- Rev. Paul McNally
- Born: October 14, 1890 Philadelphia, Pennsylvania
- Died: March 4, 1955 (aged 64) Washington, D.C.
- Citizenship: U.S.
- Education: Woodstock College (B.A., M.A.); Fordham University (Ph.D.), Pontifical Gregorian University (STD)
- Known for: Research in astronomy; Dean of Georgetown University School of Medicine; 1946-1953; Fellow of the Royal Astronomical Society
- Scientific career
- Fields: Astronomer; Educator; Cleric & Scientist
- Workplaces: Fordham University; Boston College; Georgetown University

= Paul McNally (astronomer) =

American astronomer

Paul A. McNally (October 14, 1890 – March 4, 1955) was an American astronomer, scientist, and Jesuit priest. He was also a Dean of the Georgetown University School of Medicine.

==Early life==
McNally was born on October 14, 1890, in Philadelphia. He entered the Society of Jesus on August 12, 1908, and graduated from Woodstock College with a Bachelor of Arts degree in 1915 and a Master of Arts degree in 1917. From 1916 to 1920, McNally was a professor of mathematics at Boston College. In 1916, McNally and Boston College student Paul Gately revived the Boston College Eagles men's basketball team. McNally served as volunteer coach during the 1916–17 season, winning two of the team's five games. From 1917 to 1918, McNally also served as moderator of Boston College's Fulton Debate Society and in 1919 and 1920 he taught German. McNally left BC for Fordham University, where he taught mathematics and moderated the debate society. In 1921 he obtained a Ph.D. in astronomy at Fordham. In 1923 he was ordained at Woodstock College. In 1925 he earned the Doctor of Sacred Theology from Pontifical Gregorian University.

He was elected to fellowship in the Royal Astronomical Society in 1929.

==Director of Georgetown Observatory==
In 1925, McNally became the assistant director of the Georgetown Observatory. In 1928 he succeeded Rev. Edward C. Phillips, S.J., Ph.D. as the Observatory's director. McNally began work at Georgetown University with rather rudimentary equipment, observing occultations and searching for Herschel's fields using a 12" equatorial visual refractor. Thereafter, two 3" Ross-type astrographic cameras were added, and the focus of the Georgetown Observatory's research was on solar eclipses. McNally photographed the total eclipse at Fryeburg, Maine, in 1932, winning a commendation for that work at the annual meeting of the London Photographic Society. He participated in solar eclipse expeditions that were sponsored by the National Geographic Society in Siberia in 1936; in Canton Island in 1937; and in Patos, Brazil in 1940.

==Administrator==
In 1942, McNally was made a Vice President of Georgetown University. After the outbreak of World War II, McNally was charged with coordinating all liaison efforts between the science departments at Georgetown University and the U.S. government, regarding the war effort.

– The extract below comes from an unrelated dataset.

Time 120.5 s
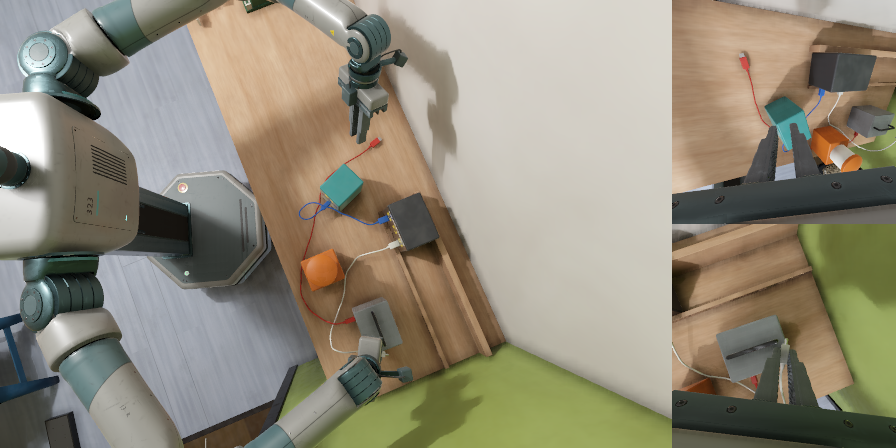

His success in that role resulted in his subsequent appointment as chief fund-raiser for a new university hospital at Georgetown in 1945. In 1946 McNally was appointed as the Georgetown University School of Medicine's Dean and Regent. That same year he was appointed the first director of the Georgetown University Medical Center.

==Illness and death==
Father McNally developed symptomatic coronary artery disease in 1952, and had the first of several myocardial infarcts (heart attacks). He resigned his deanship and accepted the position of chairman of Georgetown's physics department. He was succeeded by Francis M. Forster. McNally died on March 4, 1955, at the age of 64, in the midst of a project to organize a graduate program in physics at Georgetown.

The crater McNally on the Moon is named after him.